Siemens Industry Inc. has announced the winners of its inaugural Smartest Building in America Challenge. Grand-prize winners are the Duke Energy Center in Charlotte, N.C., and Iowa Central Community College in Fort Dodge, Iowa. Runner-up winners are the Cold Climate Housing Research Center in Fairbanks, Alaska, and the Rasmussen Building at Grand View University in Des Moines, Iowa.

Five industry experts chose the winners from a wide range of facilities from across the United States.

Grand-prize winners will receive $25,000 in products and services from Siemens’ Building Technologies Division or a $25,000 contribution to qualified charities of their choice. Runners-up will receive $15,000 in products and services or a $15,000 contribution to qualified charities of their choice.

2010 Grand-Prize Winners

• The Duke Energy Center is a Leadership in Energy and Environmental Design (LEED) Core and Shell 2.0 Platinum certified office tower with 48 stories and 1.5 million sq ft.

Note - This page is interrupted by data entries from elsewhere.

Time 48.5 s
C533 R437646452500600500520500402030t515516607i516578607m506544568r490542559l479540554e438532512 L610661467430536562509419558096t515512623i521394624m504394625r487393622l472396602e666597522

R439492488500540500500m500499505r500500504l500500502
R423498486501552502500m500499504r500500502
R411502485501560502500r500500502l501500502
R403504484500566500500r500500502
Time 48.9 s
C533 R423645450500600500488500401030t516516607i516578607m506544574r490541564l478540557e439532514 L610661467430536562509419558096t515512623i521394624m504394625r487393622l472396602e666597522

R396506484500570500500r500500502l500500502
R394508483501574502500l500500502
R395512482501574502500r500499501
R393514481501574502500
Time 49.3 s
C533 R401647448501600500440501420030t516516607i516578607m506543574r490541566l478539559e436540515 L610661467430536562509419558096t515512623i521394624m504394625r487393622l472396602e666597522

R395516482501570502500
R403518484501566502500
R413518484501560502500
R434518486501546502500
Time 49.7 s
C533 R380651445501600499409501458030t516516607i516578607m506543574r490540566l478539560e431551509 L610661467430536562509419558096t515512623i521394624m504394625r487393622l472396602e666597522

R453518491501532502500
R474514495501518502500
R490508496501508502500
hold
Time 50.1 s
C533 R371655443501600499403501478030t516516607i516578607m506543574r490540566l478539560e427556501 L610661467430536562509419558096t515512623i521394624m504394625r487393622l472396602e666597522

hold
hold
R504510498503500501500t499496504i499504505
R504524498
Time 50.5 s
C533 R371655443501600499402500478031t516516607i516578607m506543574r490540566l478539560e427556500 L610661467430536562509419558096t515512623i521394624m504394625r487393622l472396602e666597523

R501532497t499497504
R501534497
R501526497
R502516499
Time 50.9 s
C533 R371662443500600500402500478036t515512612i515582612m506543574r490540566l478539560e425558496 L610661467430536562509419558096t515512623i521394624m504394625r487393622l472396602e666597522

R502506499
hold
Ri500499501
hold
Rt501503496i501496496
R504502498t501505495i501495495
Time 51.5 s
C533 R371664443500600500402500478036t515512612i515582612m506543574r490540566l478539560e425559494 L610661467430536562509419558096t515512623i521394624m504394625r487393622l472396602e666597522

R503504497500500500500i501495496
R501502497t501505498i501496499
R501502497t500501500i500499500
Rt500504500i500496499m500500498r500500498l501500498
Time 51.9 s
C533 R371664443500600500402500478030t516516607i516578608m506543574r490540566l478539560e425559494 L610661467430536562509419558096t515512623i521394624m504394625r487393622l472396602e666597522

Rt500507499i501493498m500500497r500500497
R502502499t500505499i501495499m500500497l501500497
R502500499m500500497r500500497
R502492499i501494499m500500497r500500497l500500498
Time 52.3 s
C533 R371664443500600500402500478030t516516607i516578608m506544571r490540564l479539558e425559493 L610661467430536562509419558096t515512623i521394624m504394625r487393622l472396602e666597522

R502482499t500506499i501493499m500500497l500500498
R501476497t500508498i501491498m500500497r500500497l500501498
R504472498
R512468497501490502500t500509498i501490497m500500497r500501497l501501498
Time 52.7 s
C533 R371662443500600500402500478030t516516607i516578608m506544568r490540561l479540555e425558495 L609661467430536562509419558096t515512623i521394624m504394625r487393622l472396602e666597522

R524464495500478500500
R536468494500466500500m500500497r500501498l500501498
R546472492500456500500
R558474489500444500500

Using Siemens' APOGEE Building Automation System, it creates operational efficiencies that have reduced energy consumption by 22 percent.

• The Iowa Central Community College Biotechnology and Health Science Building is a LEED Gold building that relies on the Siemens TALON AX system to integrate six mechanical systems and operate equipment such as water-to-air heat pumps, pumping systems, water-to-water heat pumps, and air-handling units.

2010 Runners-Up

• Alaska’s Cold Climate Housing Research Center is in the process of receiving LEED Platinum certification, which would make it the northernmost LEED Platinum building in the world. Using the APOGEE system to handle Alaska’s extreme climate, the research center has more than 1,200 sensors that monitor everything from the walls to the roofs, rainwater, foundations, permafrost, and HVAC.

• The Rasmussen Building at Grand View University ensures the comfort of faculty and students while supporting art-department needs to showcase student work. Using the TALON system, the building automatically operates variable-air-volume boxes for the entire facility, raises and lowers window shades based on time of day and interior-room temperatures, and adjusts lighting for the art gallery and main conference room.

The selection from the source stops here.